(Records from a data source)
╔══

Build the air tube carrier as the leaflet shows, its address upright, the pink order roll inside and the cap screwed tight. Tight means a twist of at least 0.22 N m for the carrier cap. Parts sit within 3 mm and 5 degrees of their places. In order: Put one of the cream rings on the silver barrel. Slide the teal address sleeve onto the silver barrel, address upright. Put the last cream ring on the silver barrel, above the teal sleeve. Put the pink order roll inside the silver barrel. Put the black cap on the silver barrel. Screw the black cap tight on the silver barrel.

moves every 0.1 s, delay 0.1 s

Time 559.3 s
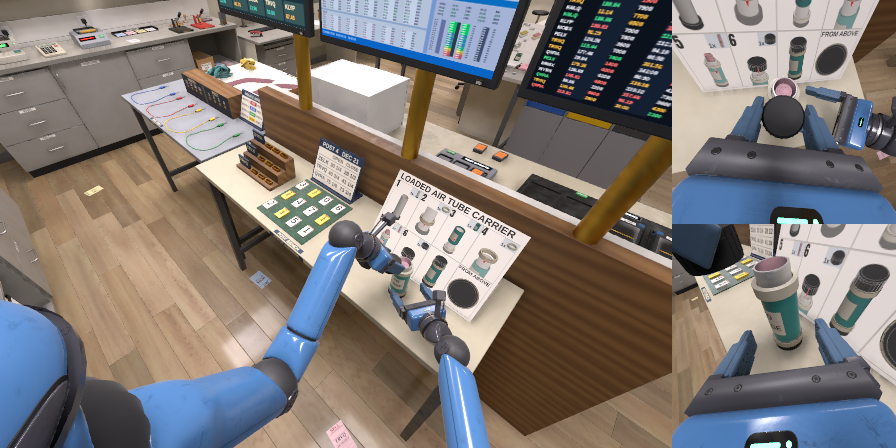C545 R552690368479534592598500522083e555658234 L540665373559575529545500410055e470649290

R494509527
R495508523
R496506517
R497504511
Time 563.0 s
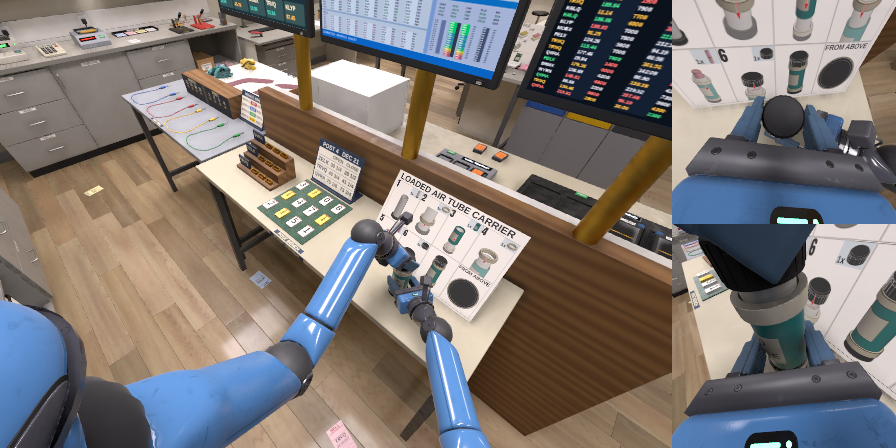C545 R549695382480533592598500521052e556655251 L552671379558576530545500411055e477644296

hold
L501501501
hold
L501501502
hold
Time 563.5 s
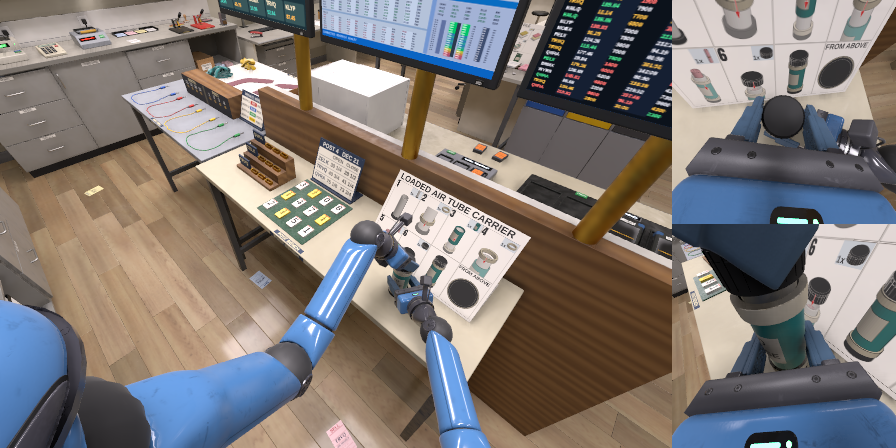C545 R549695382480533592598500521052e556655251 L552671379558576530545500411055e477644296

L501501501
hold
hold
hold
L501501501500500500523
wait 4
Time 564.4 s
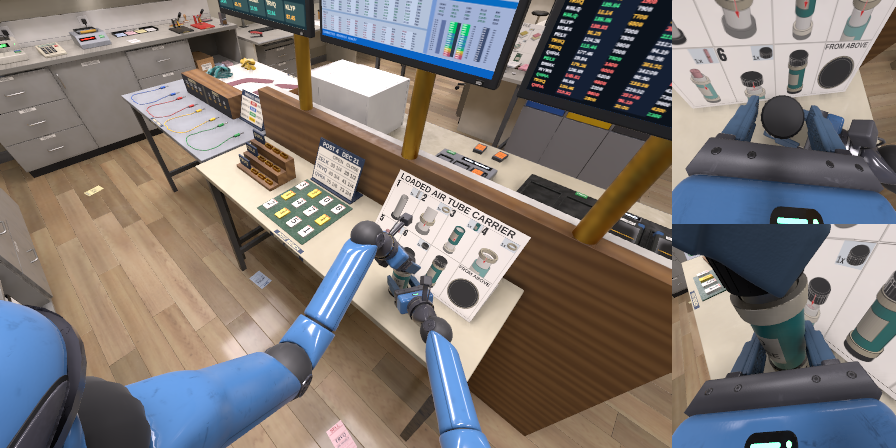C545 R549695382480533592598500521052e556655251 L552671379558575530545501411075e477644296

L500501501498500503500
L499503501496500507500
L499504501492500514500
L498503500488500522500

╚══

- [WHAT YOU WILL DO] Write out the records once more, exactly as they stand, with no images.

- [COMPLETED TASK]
Build the air tube carrier as the leaflet shows, its address upright, the pink order roll inside and the cap screwed tight. Tight means a twist of at least 0.22 N m for the carrier cap. Parts sit within 3 mm and 5 degrees of their places. In order: Put one of the cream rings on the silver barrel. Slide the teal address sleeve onto the silver barrel, address upright. Put the last cream ring on the silver barrel, above the teal sleeve. Put the pink order roll inside the silver barrel. Put the black cap on the silver barrel. Screw the black cap tight on the silver barrel.

moves every 0.1 s, delay 0.1 s

Time 559.3 s
C545 R552690368479534592598500522083e555658234 L540665373559575529545500410055e470649290

R494509527
R495508523
R496506517
R497504511
Time 563.0 s
C545 R549695382480533592598500521052e556655251 L552671379558576530545500411055e477644296

hold
L501501501
hold
L501501502
hold
Time 563.5 s
C545 R549695382480533592598500521052e556655251 L552671379558576530545500411055e477644296

L501501501
hold
hold
hold
L501501501500500500523
wait 4
Time 564.4 s
C545 R549695382480533592598500521052e556655251 L552671379558575530545501411075e477644296

L500501501498500503500
L499503501496500507500
L499504501492500514500
L498503500488500522500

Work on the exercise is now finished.